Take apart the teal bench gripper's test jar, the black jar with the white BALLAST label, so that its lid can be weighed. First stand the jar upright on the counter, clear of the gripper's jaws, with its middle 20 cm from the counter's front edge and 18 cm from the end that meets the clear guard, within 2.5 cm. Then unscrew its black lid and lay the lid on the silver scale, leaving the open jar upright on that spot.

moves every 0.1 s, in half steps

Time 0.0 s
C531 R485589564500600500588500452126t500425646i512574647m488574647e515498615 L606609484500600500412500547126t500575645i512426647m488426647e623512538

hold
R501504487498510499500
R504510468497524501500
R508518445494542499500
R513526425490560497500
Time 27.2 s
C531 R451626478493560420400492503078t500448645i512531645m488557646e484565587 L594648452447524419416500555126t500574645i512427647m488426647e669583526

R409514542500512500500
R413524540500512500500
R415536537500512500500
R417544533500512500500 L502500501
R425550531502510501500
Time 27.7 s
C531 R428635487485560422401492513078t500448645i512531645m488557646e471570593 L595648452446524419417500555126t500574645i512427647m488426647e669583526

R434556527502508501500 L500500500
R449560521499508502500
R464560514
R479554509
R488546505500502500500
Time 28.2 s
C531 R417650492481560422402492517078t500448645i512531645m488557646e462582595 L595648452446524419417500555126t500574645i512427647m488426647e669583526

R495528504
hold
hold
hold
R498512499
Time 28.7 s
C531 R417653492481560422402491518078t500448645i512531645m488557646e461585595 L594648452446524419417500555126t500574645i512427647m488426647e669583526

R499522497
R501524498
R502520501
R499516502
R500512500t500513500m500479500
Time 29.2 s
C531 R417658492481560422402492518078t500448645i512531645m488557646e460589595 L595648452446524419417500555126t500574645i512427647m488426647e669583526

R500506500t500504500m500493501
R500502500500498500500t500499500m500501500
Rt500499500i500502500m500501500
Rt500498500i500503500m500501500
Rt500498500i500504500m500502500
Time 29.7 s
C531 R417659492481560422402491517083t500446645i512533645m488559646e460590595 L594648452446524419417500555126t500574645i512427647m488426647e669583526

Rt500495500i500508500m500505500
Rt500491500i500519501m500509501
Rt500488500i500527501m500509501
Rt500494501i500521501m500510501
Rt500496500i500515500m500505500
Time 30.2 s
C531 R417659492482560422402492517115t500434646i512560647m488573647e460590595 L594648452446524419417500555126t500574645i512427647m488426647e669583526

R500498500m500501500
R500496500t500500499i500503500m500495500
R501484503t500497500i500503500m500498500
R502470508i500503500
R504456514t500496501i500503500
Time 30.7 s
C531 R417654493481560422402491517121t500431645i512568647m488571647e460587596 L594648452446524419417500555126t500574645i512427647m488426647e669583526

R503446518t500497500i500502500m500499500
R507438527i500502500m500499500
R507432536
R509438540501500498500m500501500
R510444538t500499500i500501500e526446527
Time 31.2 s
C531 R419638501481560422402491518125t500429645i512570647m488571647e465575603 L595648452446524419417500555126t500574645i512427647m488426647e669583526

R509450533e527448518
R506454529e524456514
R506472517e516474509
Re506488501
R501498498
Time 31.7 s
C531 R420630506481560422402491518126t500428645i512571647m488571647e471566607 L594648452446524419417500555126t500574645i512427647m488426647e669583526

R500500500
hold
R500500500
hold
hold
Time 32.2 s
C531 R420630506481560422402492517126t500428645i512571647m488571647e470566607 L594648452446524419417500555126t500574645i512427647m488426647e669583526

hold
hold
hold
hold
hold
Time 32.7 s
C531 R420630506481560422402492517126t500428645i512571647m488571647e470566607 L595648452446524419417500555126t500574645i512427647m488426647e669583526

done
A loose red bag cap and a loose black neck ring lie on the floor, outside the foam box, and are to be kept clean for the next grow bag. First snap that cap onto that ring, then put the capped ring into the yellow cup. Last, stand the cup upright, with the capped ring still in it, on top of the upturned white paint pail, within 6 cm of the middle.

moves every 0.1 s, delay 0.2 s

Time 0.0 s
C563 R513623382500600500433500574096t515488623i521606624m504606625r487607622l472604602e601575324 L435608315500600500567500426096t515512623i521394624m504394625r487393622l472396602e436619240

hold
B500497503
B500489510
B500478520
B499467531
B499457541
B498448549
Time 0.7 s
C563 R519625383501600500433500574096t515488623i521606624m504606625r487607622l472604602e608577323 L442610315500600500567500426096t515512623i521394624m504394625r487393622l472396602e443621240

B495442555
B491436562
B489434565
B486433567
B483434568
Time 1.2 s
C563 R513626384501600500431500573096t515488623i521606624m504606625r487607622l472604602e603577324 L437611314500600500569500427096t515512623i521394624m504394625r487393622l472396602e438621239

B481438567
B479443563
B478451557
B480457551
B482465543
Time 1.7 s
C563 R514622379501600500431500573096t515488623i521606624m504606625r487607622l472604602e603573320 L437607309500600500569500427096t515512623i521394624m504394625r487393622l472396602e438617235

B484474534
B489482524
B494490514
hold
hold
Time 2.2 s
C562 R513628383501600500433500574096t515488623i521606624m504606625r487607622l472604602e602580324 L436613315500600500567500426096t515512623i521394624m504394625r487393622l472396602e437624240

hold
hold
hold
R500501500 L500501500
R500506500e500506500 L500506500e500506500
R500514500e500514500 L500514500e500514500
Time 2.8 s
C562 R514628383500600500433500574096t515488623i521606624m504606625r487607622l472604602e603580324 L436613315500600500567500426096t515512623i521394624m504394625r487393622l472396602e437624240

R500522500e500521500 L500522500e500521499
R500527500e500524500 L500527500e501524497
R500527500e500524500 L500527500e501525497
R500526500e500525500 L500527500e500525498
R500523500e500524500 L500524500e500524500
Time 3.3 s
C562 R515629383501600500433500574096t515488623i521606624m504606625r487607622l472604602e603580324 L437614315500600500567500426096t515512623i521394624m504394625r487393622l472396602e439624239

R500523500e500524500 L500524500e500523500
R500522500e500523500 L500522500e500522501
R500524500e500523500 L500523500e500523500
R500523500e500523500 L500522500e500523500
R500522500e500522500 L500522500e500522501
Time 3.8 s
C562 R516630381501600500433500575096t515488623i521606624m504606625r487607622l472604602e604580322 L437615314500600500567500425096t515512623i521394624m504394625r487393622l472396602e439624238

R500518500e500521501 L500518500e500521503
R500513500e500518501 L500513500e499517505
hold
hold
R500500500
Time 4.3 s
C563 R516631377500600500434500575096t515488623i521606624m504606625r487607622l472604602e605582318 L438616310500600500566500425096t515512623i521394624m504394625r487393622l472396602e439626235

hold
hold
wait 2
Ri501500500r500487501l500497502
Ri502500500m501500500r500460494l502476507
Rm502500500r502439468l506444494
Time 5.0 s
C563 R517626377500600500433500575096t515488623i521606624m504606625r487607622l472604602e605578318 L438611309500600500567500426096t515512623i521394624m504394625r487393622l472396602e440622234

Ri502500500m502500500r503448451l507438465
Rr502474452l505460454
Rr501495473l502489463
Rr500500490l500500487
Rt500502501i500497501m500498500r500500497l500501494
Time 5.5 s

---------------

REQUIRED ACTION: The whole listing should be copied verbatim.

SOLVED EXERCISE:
Take apart the teal bench gripper's test jar, the black jar with the white BALLAST label, so that its lid can be weighed. First stand the jar upright on the counter, clear of the gripper's jaws, with its middle 20 cm from the counter's front edge and 18 cm from the end that meets the clear guard, within 2.5 cm. Then unscrew its black lid and lay the lid on the silver scale, leaving the open jar upright on that spot.

moves every 0.1 s, in half steps

Time 0.0 s
C531 R485589564500600500588500452126t500425646i512574647m488574647e515498615 L606609484500600500412500547126t500575645i512426647m488426647e623512538

hold
R501504487498510499500
R504510468497524501500
R508518445494542499500
R513526425490560497500
Time 27.2 s
C531 R451626478493560420400492503078t500448645i512531645m488557646e484565587 L594648452447524419416500555126t500574645i512427647m488426647e669583526

R409514542500512500500
R413524540500512500500
R415536537500512500500
R417544533500512500500 L502500501
R425550531502510501500
Time 27.7 s
C531 R428635487485560422401492513078t500448645i512531645m488557646e471570593 L595648452446524419417500555126t500574645i512427647m488426647e669583526

R434556527502508501500 L500500500
R449560521499508502500
R464560514
R479554509
R488546505500502500500
Time 28.2 s
C531 R417650492481560422402492517078t500448645i512531645m488557646e462582595 L595648452446524419417500555126t500574645i512427647m488426647e669583526

R495528504
hold
hold
hold
R498512499
Time 28.7 s
C531 R417653492481560422402491518078t500448645i512531645m488557646e461585595 L594648452446524419417500555126t500574645i512427647m488426647e669583526

R499522497
R501524498
R502520501
R499516502
R500512500t500513500m500479500
Time 29.2 s
C531 R417658492481560422402492518078t500448645i512531645m488557646e460589595 L595648452446524419417500555126t500574645i512427647m488426647e669583526

R500506500t500504500m500493501
R500502500500498500500t500499500m500501500
Rt500499500i500502500m500501500
Rt500498500i500503500m500501500
Rt500498500i500504500m500502500
Time 29.7 s
C531 R417659492481560422402491517083t500446645i512533645m488559646e460590595 L594648452446524419417500555126t500574645i512427647m488426647e669583526

Rt500495500i500508500m500505500
Rt500491500i500519501m500509501
Rt500488500i500527501m500509501
Rt500494501i500521501m500510501
Rt500496500i500515500m500505500
Time 30.2 s
C531 R417659492482560422402492517115t500434646i512560647m488573647e460590595 L594648452446524419417500555126t500574645i512427647m488426647e669583526

R500498500m500501500
R500496500t500500499i500503500m500495500
R501484503t500497500i500503500m500498500
R502470508i500503500
R504456514t500496501i500503500
Time 30.7 s
C531 R417654493481560422402491517121t500431645i512568647m488571647e460587596 L594648452446524419417500555126t500574645i512427647m488426647e669583526

R503446518t500497500i500502500m500499500
R507438527i500502500m500499500
R507432536
R509438540501500498500m500501500
R510444538t500499500i500501500e526446527
Time 31.2 s
C531 R419638501481560422402491518125t500429645i512570647m488571647e465575603 L595648452446524419417500555126t500574645i512427647m488426647e669583526

R509450533e527448518
R506454529e524456514
R506472517e516474509
Re506488501
R501498498
Time 31.7 s
C531 R420630506481560422402491518126t500428645i512571647m488571647e471566607 L594648452446524419417500555126t500574645i512427647m488426647e669583526

R500500500
hold
R500500500
hold
hold
Time 32.2 s
C531 R420630506481560422402492517126t500428645i512571647m488571647e470566607 L594648452446524419417500555126t500574645i512427647m488426647e669583526

hold
hold
hold
hold
hold
Time 32.7 s
C531 R420630506481560422402492517126t500428645i512571647m488571647e470566607 L595648452446524419417500555126t500574645i512427647m488426647e669583526

done
A loose red bag cap and a loose black neck ring lie on the floor, outside the foam box, and are to be kept clean for the next grow bag. First snap that cap onto that ring, then put the capped ring into the yellow cup. Last, stand the cup upright, with the capped ring still in it, on top of the upturned white paint pail, within 6 cm of the middle.

moves every 0.1 s, delay 0.2 s

Time 0.0 s
C563 R513623382500600500433500574096t515488623i521606624m504606625r487607622l472604602e601575324 L435608315500600500567500426096t515512623i521394624m504394625r487393622l472396602e436619240

hold
B500497503
B500489510
B500478520
B499467531
B499457541
B498448549
Time 0.7 s
C563 R519625383501600500433500574096t515488623i521606624m504606625r487607622l472604602e608577323 L442610315500600500567500426096t515512623i521394624m504394625r487393622l472396602e443621240

B495442555
B491436562
B489434565
B486433567
B483434568
Time 1.2 s
C563 R513626384501600500431500573096t515488623i521606624m504606625r487607622l472604602e603577324 L437611314500600500569500427096t515512623i521394624m504394625r487393622l472396602e438621239

B481438567
B479443563
B478451557
B480457551
B482465543
Time 1.7 s
C563 R514622379501600500431500573096t515488623i521606624m504606625r487607622l472604602e603573320 L437607309500600500569500427096t515512623i521394624m504394625r487393622l472396602e438617235

B484474534
B489482524
B494490514
hold
hold
Time 2.2 s
C562 R513628383501600500433500574096t515488623i521606624m504606625r487607622l472604602e602580324 L436613315500600500567500426096t515512623i521394624m504394625r487393622l472396602e437624240

hold
hold
hold
R500501500 L500501500
R500506500e500506500 L500506500e500506500
R500514500e500514500 L500514500e500514500
Time 2.8 s
C562 R514628383500600500433500574096t515488623i521606624m504606625r487607622l472604602e603580324 L436613315500600500567500426096t515512623i521394624m504394625r487393622l472396602e437624240

R500522500e500521500 L500522500e500521499
R500527500e500524500 L500527500e501524497
R500527500e500524500 L500527500e501525497
R500526500e500525500 L500527500e500525498
R500523500e500524500 L500524500e500524500
Time 3.3 s
C562 R515629383501600500433500574096t515488623i521606624m504606625r487607622l472604602e603580324 L437614315500600500567500426096t515512623i521394624m504394625r487393622l472396602e439624239

R500523500e500524500 L500524500e500523500
R500522500e500523500 L500522500e500522501
R500524500e500523500 L500523500e500523500
R500523500e500523500 L500522500e500523500
R500522500e500522500 L500522500e500522501
Time 3.8 s
C562 R516630381501600500433500575096t515488623i521606624m504606625r487607622l472604602e604580322 L437615314500600500567500425096t515512623i521394624m504394625r487393622l472396602e439624238

R500518500e500521501 L500518500e500521503
R500513500e500518501 L500513500e499517505
hold
hold
R500500500
Time 4.3 s
C563 R516631377500600500434500575096t515488623i521606624m504606625r487607622l472604602e605582318 L438616310500600500566500425096t515512623i521394624m504394625r487393622l472396602e439626235

hold
hold
wait 2
Ri501500500r500487501l500497502
Ri502500500m501500500r500460494l502476507
Rm502500500r502439468l506444494
Time 5.0 s
C563 R517626377500600500433500575096t515488623i521606624m504606625r487607622l472604602e605578318 L438611309500600500567500426096t515512623i521394624m504394625r487393622l472396602e440622234

Ri502500500m502500500r503448451l507438465
Rr502474452l505460454
Rr501495473l502489463
Rr500500490l500500487
Rt500502501i500497501m500498500r500500497l500501494
Time 5.5 s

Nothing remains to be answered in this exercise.